Why You Should or Shouldn’t Invest in a Non-Traded REIT
Non-traded Northstar Healthcare Income REITs are a type of real estate investment trust that have many benefits. They are able to provide investors with the opportunity for diversification, they can be more liquid than other types of investments, and offer tax advantages.
Some other advantages include the ability to buy a portion of the properties instead of buying individual units, and because they are not traded on exchanges there is less volatility.
One drawback though is that capital gains need to be paid when selling these trusts. Additionally, while some investors may find them attractive for their high dividends or other distributions, others might see that as a negative aspect since it means you have been taxed at higher rates before receiving income from your investment.
There are some other drawbacks to investing in Non-traded REITs as well. Although you won’t have to pay taxes on capital gains or dividends with these types of investments, you will not be eligible for any income tax deductions either. With non-traded REITs, the value of your shares can drop significantly after you purchase them. The investment is illiquid and if you need to cash out early, there may be a significant loss in net worth when selling. Also, there are no protections for the issuer, and it is possible that there may be lawsuits or bankruptcy.
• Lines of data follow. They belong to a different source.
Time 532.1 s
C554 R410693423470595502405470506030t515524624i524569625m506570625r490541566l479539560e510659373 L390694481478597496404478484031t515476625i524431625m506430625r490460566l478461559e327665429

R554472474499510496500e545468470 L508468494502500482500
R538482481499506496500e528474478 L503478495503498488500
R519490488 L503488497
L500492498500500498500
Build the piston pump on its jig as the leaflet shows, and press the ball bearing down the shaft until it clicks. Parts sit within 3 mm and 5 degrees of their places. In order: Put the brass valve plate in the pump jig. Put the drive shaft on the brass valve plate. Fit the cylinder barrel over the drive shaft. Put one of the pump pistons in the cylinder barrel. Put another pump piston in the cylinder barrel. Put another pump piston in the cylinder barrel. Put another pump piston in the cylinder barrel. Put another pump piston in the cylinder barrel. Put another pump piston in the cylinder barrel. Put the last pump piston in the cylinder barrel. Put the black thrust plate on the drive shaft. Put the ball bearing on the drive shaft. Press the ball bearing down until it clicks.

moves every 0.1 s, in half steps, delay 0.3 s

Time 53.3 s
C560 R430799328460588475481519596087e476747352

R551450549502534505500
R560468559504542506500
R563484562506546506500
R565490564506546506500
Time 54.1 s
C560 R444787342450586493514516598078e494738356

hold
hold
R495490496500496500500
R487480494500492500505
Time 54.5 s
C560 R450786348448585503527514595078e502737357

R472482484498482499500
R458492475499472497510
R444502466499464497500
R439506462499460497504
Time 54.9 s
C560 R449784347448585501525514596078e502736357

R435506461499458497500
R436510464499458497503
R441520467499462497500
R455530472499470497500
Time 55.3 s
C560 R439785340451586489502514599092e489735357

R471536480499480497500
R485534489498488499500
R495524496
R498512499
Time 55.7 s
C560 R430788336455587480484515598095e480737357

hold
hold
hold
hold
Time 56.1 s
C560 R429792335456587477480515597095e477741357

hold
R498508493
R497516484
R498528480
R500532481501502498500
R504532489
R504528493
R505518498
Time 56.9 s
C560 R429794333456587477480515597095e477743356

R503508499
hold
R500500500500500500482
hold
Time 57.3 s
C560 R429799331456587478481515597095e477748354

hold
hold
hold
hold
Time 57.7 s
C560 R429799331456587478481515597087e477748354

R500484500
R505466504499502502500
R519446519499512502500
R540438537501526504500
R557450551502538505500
However, many investors still find Non-traded REITs to be a worthwhile investment when trying to diversify their portfolios.
In conclusion, Non-traded REITs can make good investments given certain criteria such as diversification in types of real estate investing and risk tolerance among other things. They do offer tax advantages but also come with risks including having to pay capital gains taxes whenever they sell the trust which could keep potential yield lower than investors might have expected.